El tributo no es, no puede ser, un fin en sí mismo. Sólo se justifica en tanto que contrapartida de la realización de un gasto. En la medida en la que éste último factor de la ecuación no es percibido nítidamente por la ciudadanía como anudado directamente al esfuerzo que se le pide, la crítica, humanamente comprensible, está servida. En ese momento nos encontramos con la invocación, recurrente, a la desafección.

Dicho lo anterior, la desafección a la que nos referimos no puede, no debe ser un argumento que modifique el cumplimiento del mandato social que, por vía constitucional, ha sido conferido a la Administración Tributaria, que debe seguir velando por el interés general reflejado, como ya se dijo más arriba, en el crédito tributario y en su protección a través de los mecanismos, diversos, que el legislador, representante primero de ese interés general, pone en sus manos.

Y en esa función primordial, los servidores públicos que en el ámbito tributario nos movemos, con el objetivo, en la parte que nos toca, de minimizar el riesgo de ruptura del sistema, debemos realizar un continuo ejercicio de abstracción, no fácil, ha de reconocerse, de la comprensible sensación social de falta de correspondencia entre lo que se aporta y lo que se recibe, más aún cuando afloran, de continuo, en los medios de comunicación casos de (presunta) nefanda utilización de los recursos públicos, esos recursos que, con tanto esfuerzo, el ciudadano honesto pone a disposición de quienes tienen el mandado, también constitucional, de gestionarlos del modo más eficiente posible.

Precisamente en situaciones como la que estamos atravesando se pone de relieve la necesidad de una Administración Tributaria totalmente comprometida con la sociedad a la que sirve, poniendo lo mejor de los recursos humanos y materiales de que dispone no solo al servicio de la potenciación del cumplimiento al que más arriba se hizo referencia, sino, y de manera absolutamente indisponible, al servicio de la lucha contra el cáncer social que constituye el fraude fiscal, hidra con múltiples cabezas.
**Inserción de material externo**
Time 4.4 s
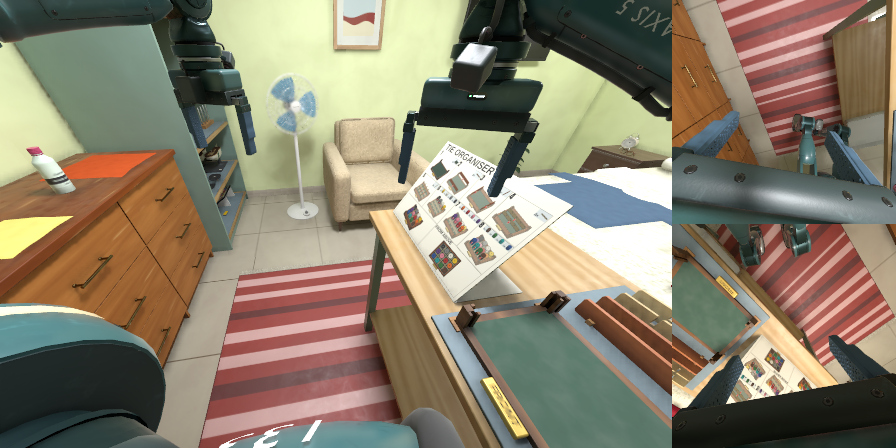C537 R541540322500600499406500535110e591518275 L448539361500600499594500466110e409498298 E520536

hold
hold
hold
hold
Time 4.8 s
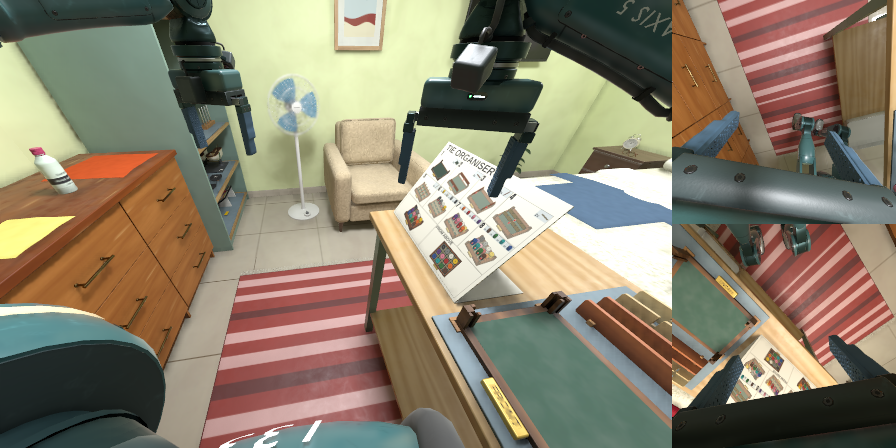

Esa función, íntimamente interiorizada en todos y cada uno de los integrantes de la Administración Tributaria, ha de ser realizada con especial rigor en épocas de crisis, ya que las víctimas primeras y últimas del fraude son, precisamente, quienes, en un puro ejercicio de conciencia social, sí cumplen con sus obligaciones tributarias.

Dicho lo anterior, es evidente que, en la situación actual, en paralelo al rigor en la actuación administrativa en las facetas que se han señalado hasta este momento, se ha de potenciar, en la misma medida, la función didáctica que por la misma Administración Tributaria debe desarrollarse, pues, en última instancia, el futuro de nuestra sociedad depende de una juventud que, en este momento, quizás, asiste a la representación con, en el mejor de los casos, enfado, y, en el peor, indiferencia.

En esa labor que nos ocupa a quienes un día, libremente, decidimos dedicar nuestra actividad profesional al servicio público, cobra sin duda plena actualidad una vieja norma, no superada posteriormente, a juicio de quién esto escribe, en cuanto a capacidad descriptiva de lo que debería ser nuestra actitud diaria.

Me refiero a la Circular número 3 de la Dirección General de Rentas Públicas, de Inspección, de 26 de noviembre de 1926, que señalaba lo siguiente:

“Que los Inspectores del Tributo, en su actuación, extremen la cortesía y la delicadeza y no se muestren remisos en la deferencia y en el consejo, debiendo considerar como su aspiración constante la de conseguir que en el ánimo de las personas a quienes se acerquen en el cumplimiento de su difícil misión quede firmemente grabado el convencimiento de que han tratado con un caballero, dando a esta palabra todo su valor, en lo que significa de cortesía, honorabilidad e inteligencia”.